Looking forward, the survey found the lowest level of confidence in the economy since July 2009, in the wake of the Global Financial Crisis.
“On that front, we’re no different to the gloom being expressed by the wider business community,” Hoggard says. “For us there is particular concern about the global uncertainty and instability arising from fallout from Brexit and US-China tensions and how that will impact on our key markets and export returns.”
All regions expect farm production to increase over the coming 12 months but they are mostly less optimistic than six months ago, with large falls in expectations for Auckland-Northland and Taranaki-Manawatu. Slightly more farmers expect to increase their spending rather than reduce it over the coming 12 months but this is also down on January’s survey.
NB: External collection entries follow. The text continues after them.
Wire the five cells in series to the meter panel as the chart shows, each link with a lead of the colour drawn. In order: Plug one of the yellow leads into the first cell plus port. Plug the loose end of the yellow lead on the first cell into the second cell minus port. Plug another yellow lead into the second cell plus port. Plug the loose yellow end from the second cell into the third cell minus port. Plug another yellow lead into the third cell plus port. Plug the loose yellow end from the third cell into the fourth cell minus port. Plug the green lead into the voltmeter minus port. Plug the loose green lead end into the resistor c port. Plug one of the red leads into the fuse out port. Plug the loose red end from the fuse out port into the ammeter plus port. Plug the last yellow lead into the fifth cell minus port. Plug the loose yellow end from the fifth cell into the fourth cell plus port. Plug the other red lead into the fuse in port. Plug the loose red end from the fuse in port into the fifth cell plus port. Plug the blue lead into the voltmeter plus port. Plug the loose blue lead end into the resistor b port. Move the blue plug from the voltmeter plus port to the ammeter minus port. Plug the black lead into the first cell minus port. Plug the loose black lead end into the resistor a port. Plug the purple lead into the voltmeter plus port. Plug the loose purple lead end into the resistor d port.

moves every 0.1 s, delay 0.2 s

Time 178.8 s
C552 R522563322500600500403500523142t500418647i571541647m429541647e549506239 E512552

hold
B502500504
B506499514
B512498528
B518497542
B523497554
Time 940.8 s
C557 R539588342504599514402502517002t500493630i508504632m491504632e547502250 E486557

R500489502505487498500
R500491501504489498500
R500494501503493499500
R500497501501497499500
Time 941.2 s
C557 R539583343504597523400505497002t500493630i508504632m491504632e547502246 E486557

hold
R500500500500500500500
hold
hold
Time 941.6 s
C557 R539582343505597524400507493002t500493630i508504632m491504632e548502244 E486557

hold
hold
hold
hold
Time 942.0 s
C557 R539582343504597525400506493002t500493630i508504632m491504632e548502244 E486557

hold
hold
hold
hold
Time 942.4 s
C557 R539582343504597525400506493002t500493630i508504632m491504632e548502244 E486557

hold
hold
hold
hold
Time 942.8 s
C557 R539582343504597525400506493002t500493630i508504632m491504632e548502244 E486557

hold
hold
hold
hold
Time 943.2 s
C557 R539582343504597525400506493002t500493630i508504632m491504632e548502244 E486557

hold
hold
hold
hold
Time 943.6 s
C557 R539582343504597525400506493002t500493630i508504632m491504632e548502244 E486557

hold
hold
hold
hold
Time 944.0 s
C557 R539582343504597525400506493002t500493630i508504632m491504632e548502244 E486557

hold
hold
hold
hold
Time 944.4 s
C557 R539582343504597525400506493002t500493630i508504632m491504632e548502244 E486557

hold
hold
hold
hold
And farmers continue to find it hard, if not harder than ever, to find skilled and motivated staff.
Climate change policy in the Zero Carbon Bill is based on emotion and politics rather than science; ignores the Paris Accord’s stipulation that mitigation shouldn’t come at the expense of food production; and will come at a high economic, social and environmental cost.
Regulation and compliance costs are rising.
Interest rates are low but banks are putting a lot of pressure on farmers to reduce debt.
Dairy and arable farms, orchards and market gardens have been struggling for good staff for years, sheep and beef farms are also having problems now.
Add to that the concerns shared by the wider business community and farmers have good reason to be gloomier.
The full survey report is here.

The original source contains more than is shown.